Вечером я бегом вернулся домой в страшном волнении, чтобы сообщить свои новости.

– Мама, я сделал, как ты сказала! – гордо заявил я.

Мама ласково взяла меня за подбородок и повернула к себе мое лицо, чтобы лучше видеть синяк, украсивший второй глаз.

– Молодец, мой мальчик, – сказала она с нежной улыбкой.

Школьная столовая[11] была для меня травмирующим опытом, поскольку я там ничего не понимал. Все было в паштете, пюре или каше. Рыба была квадратная и вся во фритюре, а рубленое мясо напоминало мне Сократову блевотину. В первый день я насобирал образцы каждого вида пищи и положил их в ранец, чтобы мама мне все объяснила. В этой столовой все было невкусным, даже хлеб, даже вода, в которую добавляли вещество под названием антезит, якобы придававшее ей лакричный вкус. На самом деле ее вкус скорее напоминал вкус дезинфицирующего средства, для чего, вероятно, его и добавляли, настолько тухлой была городская вода. Чтобы попить нормальной воды, проще было брать ее из бачков в туалете, единственном месте, где вода была свежей и чистой.

Но внезапно, в разгар учебного года, все изменилось. В моей жизни вновь появилась Ивонна, бабушка по матери. Она воспитывала свою вторую дочь, Мюриэль, которая была немногим старше меня. Мать исчезла из моей жизни, а я стал жить с этими двумя женщинами, которых едва знал. Они обитали в Аньере.

Квартира располагалась на седьмом, последнем этаже, без лифта. Спальня была в конце коридора, слева, а гостиная, кухня и ванная – справа. Я понятия не имел, что я там делаю, так же, как не знал, где моя мать. Впрочем, и где мой отец. Как обычно, никто не удосужился мне что-либо объяснить.

Я оказался в государственной школе Аньера. Двор там был очень большой, все здания одноэтажными, а атмосфера более провинциальная. Никаких «сукиных сынов» не наблюдалось, только сыновья рабочих и чиновников. Старшая учительница спросила меня, чем занимаются мои родители, и я не cмог ей ответить. В самом деле, кто они, дайверы? Пираты? Акробаты?

– Они работают на почте, – ответил я, чтобы не терять спокойствия.

У меня до сих пор сохранилась в памяти довольная, умиротворенная улыбка, которой она меня удостоила.

Несмотря ни на что, моя новая жизнь постепенно вошла в колею. Я выходил из школы в четыре часа и, как меня просили, заворачивал к бакалейщику за углом, чтобы купить шесть литров пива «Префонтейн», которым бабушка накачивалась по вечерам. Готовила еду Мюриэль, под вопли своей матери, которая слонялась по квартире, как слепая. Утром ее частенько можно было видеть на полу в гостиной, уснувшей прямо в блевотине. И мне нужно было не шуметь, когда я пил шоколад, прежде чем убежать в школу.
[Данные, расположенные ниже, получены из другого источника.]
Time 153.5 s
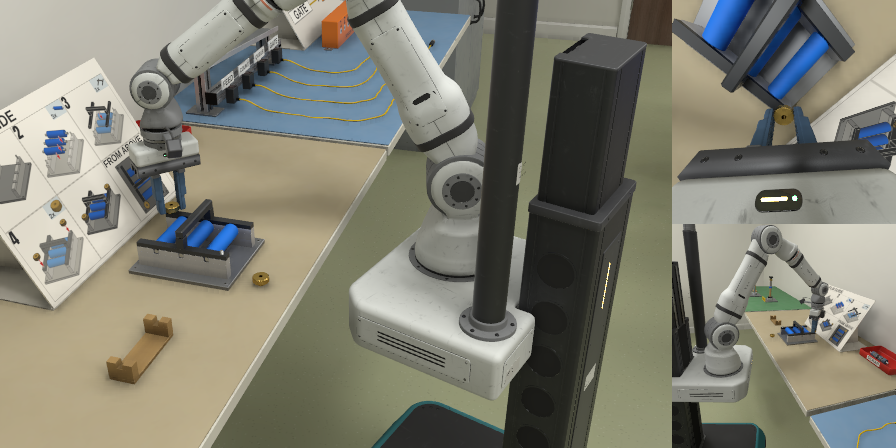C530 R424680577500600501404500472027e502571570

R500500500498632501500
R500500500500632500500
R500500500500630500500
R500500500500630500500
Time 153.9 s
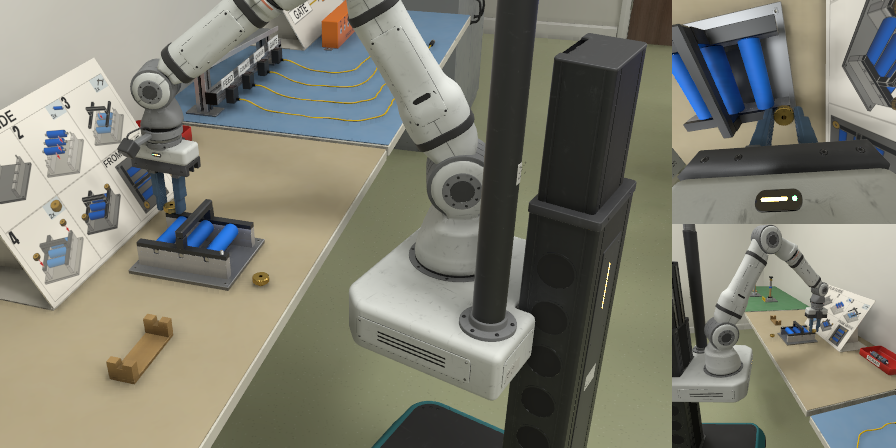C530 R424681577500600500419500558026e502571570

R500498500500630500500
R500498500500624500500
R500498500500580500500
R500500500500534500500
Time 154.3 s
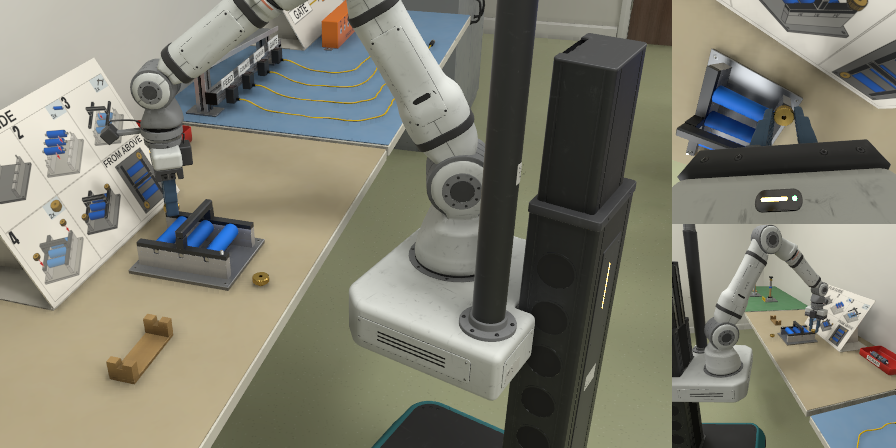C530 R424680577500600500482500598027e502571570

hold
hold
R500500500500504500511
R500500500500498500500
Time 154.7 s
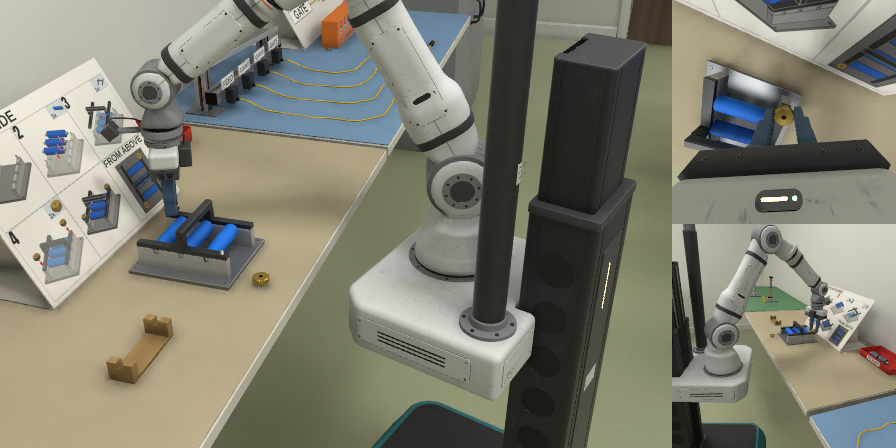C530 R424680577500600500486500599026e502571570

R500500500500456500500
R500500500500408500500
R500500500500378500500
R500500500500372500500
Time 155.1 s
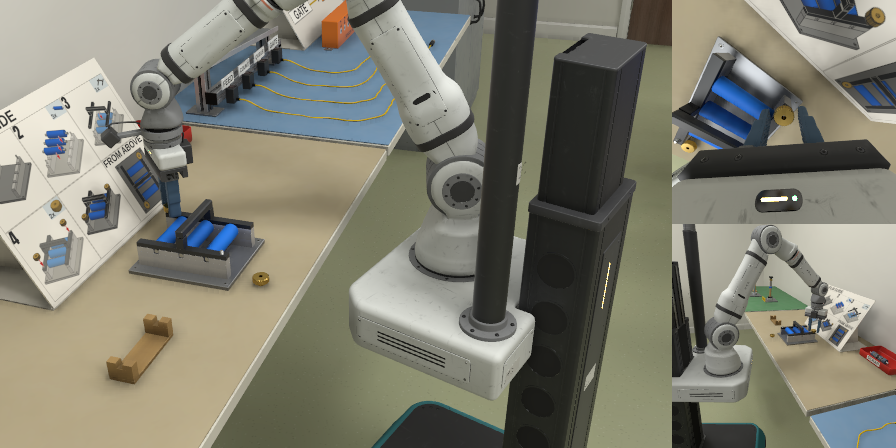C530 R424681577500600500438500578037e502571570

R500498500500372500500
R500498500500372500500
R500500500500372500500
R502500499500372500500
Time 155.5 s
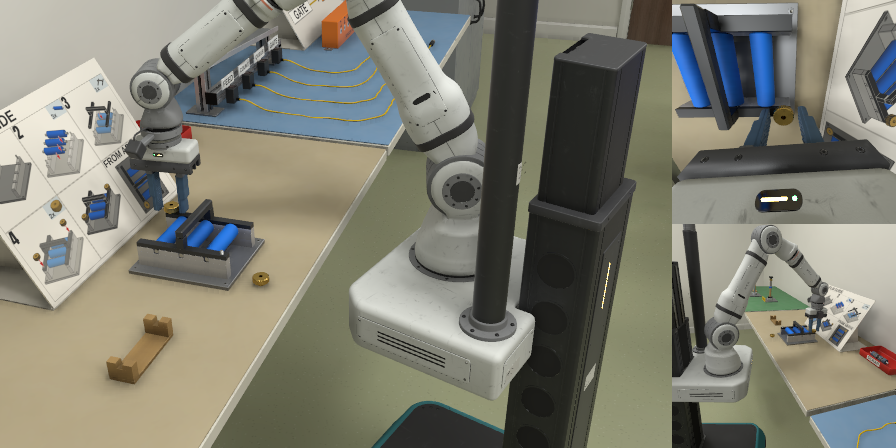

В моем классе была хорошенькая девочка, улыбка и глаза которой меня ослепляли, однако я не мог к ней приблизиться, потому что она была неразлучна со своей подружкой. В любом случае я был слишком застенчив, чтобы что-либо предпринять. Мой приятель предложил мне ей написать и сам вызвался передать записку. Сказано – сделано.

Я вырвал из тетради листок и написал ей волшебные слова: «Я тебя люблю». На переменке приятель отнес девочкам мое нежное признание.

Издали он показал на меня пальцем, и я почувствовал, что краснею. Мой приятель вернулся, и мы с бьющимся сердцем наблюдали, как девочки развернули листок. Они заулыбались, а потом засмеялись, как только девочки умеют это делать. После чего моя возлюбленная достала ручку и написала на моем листочке ответ. Мое сердце бешено заколотилось, я воспринял как свою первую победу уже то, что она написала ответ. Ее подружка выступила в роли посыльной и отнесла листочек нам. Я развернул его дрожащими руками. Ответа там не было. Она просто исправила мои орфографические ошибки. Приятель похлопал меня по плечу и удалился, у него не было ни малейшего желания разделять со мной мой позор.